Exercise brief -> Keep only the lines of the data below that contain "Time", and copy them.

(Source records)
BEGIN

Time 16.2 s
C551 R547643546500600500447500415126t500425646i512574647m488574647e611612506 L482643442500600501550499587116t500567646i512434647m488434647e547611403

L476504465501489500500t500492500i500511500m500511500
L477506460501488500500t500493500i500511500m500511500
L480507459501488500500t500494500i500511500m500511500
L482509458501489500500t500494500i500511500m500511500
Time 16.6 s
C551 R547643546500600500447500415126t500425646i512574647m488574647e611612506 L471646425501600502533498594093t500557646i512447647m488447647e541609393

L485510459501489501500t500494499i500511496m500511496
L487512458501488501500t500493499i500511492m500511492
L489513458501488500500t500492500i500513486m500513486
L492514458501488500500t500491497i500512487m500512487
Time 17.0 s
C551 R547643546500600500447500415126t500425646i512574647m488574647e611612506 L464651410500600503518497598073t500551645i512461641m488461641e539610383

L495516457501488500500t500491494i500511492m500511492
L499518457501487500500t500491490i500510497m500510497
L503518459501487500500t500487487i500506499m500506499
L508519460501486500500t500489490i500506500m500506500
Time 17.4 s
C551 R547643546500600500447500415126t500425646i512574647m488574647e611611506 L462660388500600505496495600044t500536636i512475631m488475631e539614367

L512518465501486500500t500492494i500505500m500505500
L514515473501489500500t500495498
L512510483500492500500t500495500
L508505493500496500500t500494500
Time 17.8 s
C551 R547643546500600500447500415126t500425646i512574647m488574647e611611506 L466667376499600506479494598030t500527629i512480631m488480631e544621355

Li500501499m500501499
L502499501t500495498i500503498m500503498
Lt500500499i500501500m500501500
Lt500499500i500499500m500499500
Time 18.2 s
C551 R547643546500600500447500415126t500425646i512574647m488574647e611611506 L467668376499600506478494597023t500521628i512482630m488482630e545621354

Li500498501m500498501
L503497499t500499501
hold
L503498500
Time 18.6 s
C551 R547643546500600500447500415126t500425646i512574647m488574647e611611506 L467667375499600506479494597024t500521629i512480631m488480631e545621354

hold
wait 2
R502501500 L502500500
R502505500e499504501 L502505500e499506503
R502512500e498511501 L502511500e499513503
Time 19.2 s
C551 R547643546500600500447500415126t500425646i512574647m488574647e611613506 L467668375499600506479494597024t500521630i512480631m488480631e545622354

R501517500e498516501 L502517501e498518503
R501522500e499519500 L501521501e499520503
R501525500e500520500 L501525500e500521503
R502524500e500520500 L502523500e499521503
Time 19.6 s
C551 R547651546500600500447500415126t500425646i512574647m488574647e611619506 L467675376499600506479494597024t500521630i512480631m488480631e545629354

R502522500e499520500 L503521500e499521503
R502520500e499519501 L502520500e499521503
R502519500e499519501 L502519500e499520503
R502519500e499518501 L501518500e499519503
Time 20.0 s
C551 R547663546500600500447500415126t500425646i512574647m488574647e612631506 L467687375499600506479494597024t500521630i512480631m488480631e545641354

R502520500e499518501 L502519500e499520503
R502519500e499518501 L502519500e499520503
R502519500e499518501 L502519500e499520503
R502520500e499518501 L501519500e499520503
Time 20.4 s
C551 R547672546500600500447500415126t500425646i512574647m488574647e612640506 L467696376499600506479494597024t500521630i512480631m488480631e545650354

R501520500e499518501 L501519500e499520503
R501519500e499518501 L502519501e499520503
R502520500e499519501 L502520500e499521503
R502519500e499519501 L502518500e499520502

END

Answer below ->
Time 16.2 s
Time 16.6 s
Time 17.0 s
Time 17.4 s
Time 17.8 s
Time 18.2 s
Time 18.6 s
Time 19.2 s
Time 19.6 s
Time 20.0 s
Time 20.4 s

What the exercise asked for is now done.